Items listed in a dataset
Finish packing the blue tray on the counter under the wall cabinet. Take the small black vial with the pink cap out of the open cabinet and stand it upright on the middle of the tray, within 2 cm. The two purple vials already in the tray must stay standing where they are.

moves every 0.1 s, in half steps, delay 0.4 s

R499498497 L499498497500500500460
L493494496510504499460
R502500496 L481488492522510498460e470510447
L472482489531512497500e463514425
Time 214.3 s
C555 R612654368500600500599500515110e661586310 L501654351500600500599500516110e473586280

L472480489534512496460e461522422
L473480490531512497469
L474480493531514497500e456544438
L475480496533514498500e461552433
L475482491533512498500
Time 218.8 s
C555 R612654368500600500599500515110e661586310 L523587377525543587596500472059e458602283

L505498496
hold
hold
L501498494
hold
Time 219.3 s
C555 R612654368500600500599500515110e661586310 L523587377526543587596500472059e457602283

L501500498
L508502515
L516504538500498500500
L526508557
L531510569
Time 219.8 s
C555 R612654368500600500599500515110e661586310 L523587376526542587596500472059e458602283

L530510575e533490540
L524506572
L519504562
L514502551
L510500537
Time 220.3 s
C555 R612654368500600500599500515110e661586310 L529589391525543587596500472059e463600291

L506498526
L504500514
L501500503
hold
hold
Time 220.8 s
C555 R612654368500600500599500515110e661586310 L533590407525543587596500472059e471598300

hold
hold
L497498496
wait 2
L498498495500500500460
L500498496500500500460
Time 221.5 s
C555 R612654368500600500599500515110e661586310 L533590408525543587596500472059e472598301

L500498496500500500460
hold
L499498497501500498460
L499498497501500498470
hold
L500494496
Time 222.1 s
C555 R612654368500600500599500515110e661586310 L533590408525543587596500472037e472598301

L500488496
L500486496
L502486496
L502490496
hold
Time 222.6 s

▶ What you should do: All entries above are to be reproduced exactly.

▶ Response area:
Finish packing the blue tray on the counter under the wall cabinet. Take the small black vial with the pink cap out of the open cabinet and stand it upright on the middle of the tray, within 2 cm. The two purple vials already in the tray must stay standing where they are.

moves every 0.1 s, in half steps, delay 0.4 s

R499498497 L499498497500500500460
L493494496510504499460
R502500496 L481488492522510498460e470510447
L472482489531512497500e463514425
Time 214.3 s
C555 R612654368500600500599500515110e661586310 L501654351500600500599500516110e473586280

L472480489534512496460e461522422
L473480490531512497469
L474480493531514497500e456544438
L475480496533514498500e461552433
L475482491533512498500
Time 218.8 s
C555 R612654368500600500599500515110e661586310 L523587377525543587596500472059e458602283

L505498496
hold
hold
L501498494
hold
Time 219.3 s
C555 R612654368500600500599500515110e661586310 L523587377526543587596500472059e457602283

L501500498
L508502515
L516504538500498500500
L526508557
L531510569
Time 219.8 s
C555 R612654368500600500599500515110e661586310 L523587376526542587596500472059e458602283

L530510575e533490540
L524506572
L519504562
L514502551
L510500537
Time 220.3 s
C555 R612654368500600500599500515110e661586310 L529589391525543587596500472059e463600291

L506498526
L504500514
L501500503
hold
hold
Time 220.8 s
C555 R612654368500600500599500515110e661586310 L533590407525543587596500472059e471598300

hold
hold
L497498496
wait 2
L498498495500500500460
L500498496500500500460
Time 221.5 s
C555 R612654368500600500599500515110e661586310 L533590408525543587596500472059e472598301

L500498496500500500460
hold
L499498497501500498460
L499498497501500498470
hold
L500494496
Time 222.1 s
C555 R612654368500600500599500515110e661586310 L533590408525543587596500472037e472598301

L500488496
L500486496
L502486496
L502490496
hold
Time 222.6 s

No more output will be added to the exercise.